Quicktime file (462 Megs)
AVI file (737 Megs)

  • Date: Friday, October 10th, 2008 
  • Time: 2 pm — 3:15 pm 
  • Place: ME 218

Rick Chartrand
 Los Alamos National Laboratory

In this talk we’ll look at the exciting, recent results showing that most images and other signals can be reconstructed from much less information than previously thought possible, using simple, efficient algorithms. A consequence has been the explosive growth of the new field known as compressive sensing, so called because the results show how a small number of measurements of a signal can be regarded as tantamount to a compression of that signal. The many potential applications include reducing exposure time in medical imaging, sensing devices that can collect much less data in the first place instead of collecting and then compressing, getting reconstructions from what seems like insufficient data (such as EEG), and very simple compression methods that are effective for streaming data and preserve nonlinear geometry.

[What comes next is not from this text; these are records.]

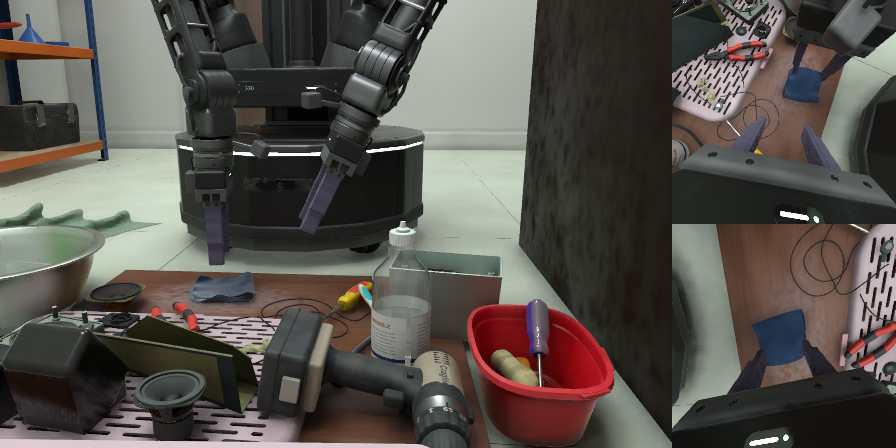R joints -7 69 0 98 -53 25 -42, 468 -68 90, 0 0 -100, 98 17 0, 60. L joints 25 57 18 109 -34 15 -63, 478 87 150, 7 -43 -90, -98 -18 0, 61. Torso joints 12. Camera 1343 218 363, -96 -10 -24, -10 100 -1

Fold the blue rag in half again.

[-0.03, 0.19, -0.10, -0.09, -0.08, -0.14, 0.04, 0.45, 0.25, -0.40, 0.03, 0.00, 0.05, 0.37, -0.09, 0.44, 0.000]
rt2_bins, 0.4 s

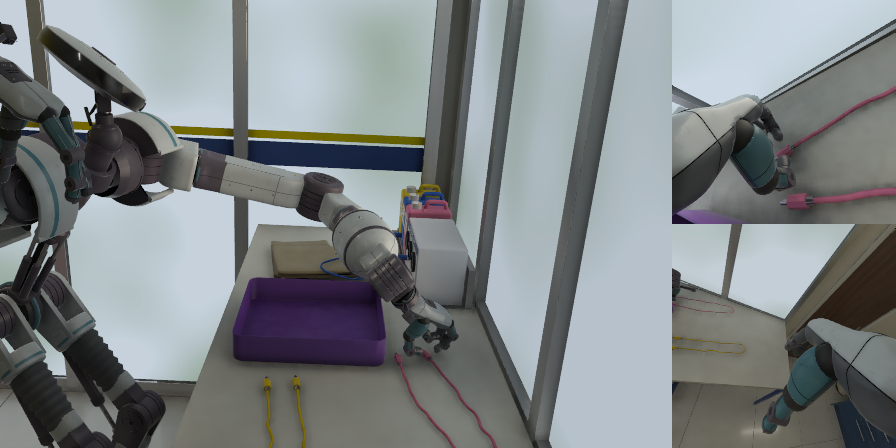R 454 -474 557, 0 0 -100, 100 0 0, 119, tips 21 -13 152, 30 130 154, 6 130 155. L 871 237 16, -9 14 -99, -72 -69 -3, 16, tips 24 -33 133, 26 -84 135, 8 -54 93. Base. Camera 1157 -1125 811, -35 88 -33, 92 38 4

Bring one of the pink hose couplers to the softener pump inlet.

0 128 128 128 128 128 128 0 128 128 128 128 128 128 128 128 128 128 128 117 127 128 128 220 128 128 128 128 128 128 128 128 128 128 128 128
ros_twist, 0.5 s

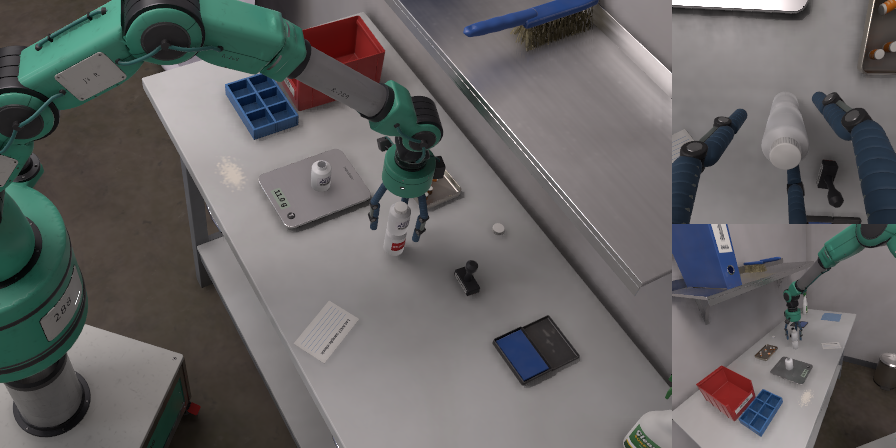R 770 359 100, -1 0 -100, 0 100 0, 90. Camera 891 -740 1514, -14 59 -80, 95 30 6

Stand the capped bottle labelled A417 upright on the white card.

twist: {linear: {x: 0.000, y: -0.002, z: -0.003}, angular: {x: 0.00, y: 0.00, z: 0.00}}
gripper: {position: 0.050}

We’ll see how replacing the convex optimization problem typically used in this field with a nonconvex variant has the effect of reducing still further the number of measurements needed to reconstruct a signal. A very surprising result is that a simple algorithm, designed only for finding one of the many local minima of the optimization problem, typically finds the global minimum. Understanding this is an interesting and challenging theoretical problem.

We’ll see examples, and discuss algorithms, theory, and applications.

Bio: Born in Canada, Rick Chartrand’s education was in pure mathematics, receiving a Ph.D. from UC Berkeley in 1999 for work in functional analysis, in a subfield devoid of useful applications. He now works as an applied mathematician at Los Alamos National Laboratory. His research interests are focused on image and signal reconstruction from very incomplete information. He works on developing new algorithms, solving the underlying theoretical issues, and exploring useful applications.